The climate movement is directly pushing back against the fossil fuel industry, not the government. It's very clear that the environmental movement has the carbon industry in fits. If you don't think that's so, come on down to Denton and look at the industry response to the city's fracking ban. Or visit a protest camp on the KXL route. During the protests against the srn leg of KXL, 70 year old land owners were slammed to the ground while standing on their own property and arrested by local cops working for Trans Canada on their days off. Protesters today are being tazed, shot with 12-gauge wooden or rubber slugs, gassed, and beaten. I've documented that on this site and will link them if you'd like.

Other parts of the 'climate movement' are reflected in folks working to expose big ag. Why? Because the total of agriculture - meat and industrial corn/soy - when put together, are the number one source of GHGs among plenty of other problems. When they're broken apart the way the EPA presents data, ag is number 2 between buildings and transportation. Activists and journalists are sued, threatened, shot at, arrested, and killed. They're not just holding signs.

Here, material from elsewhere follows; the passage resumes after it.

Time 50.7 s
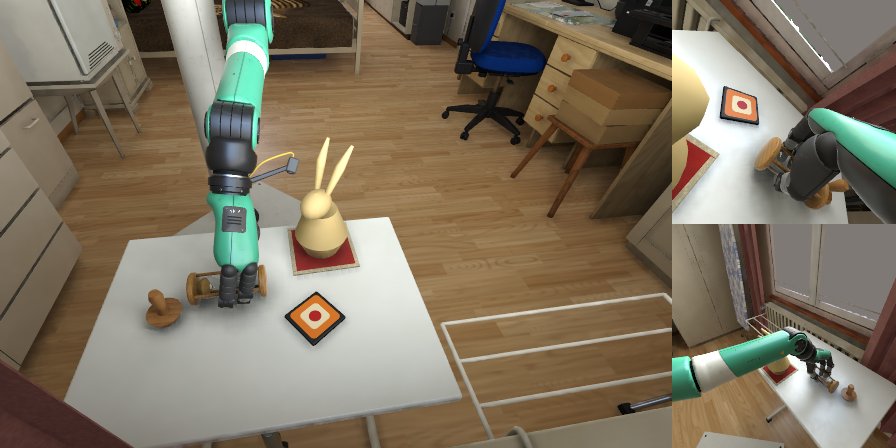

My comment wasn't a straw man - what started our diversion was your suggestion that anyone that thinks we have enough kids is thinking with their reproductive organs.

The fact remains that while most of our current systems are not sustainable, and that clearly there's not enough of anything on the planet to support 10 billion people living and wasting as Americans do, there IS plenty of ability for 10 billion to eat and live if they make other choices. The young folks ARE making those choices in numbers that matter!

I didn't say that there are enough protesters today - there aren't. Especially in the US. Most Americans are on their ever-expanding butts updating Facebook and tracking the latest celebrity leak. Maybe that's why you were 'an army of one' on the side of the road?

The majority of the people protesting TODAY (not in the 1990s) and growing sustainable food, and teaching kids about food, and pushing universities to divest from fossil fuels, and developing collaborative systems that are completely replacing the unsustainable systems that have evolved till now, and that are foregoing car ownership, and fighting Japanese whaling, are NOT the 50-somethings - they're the kids.

If my data and observations are off, let's start a new thread where you can educate me. Thanks in advance.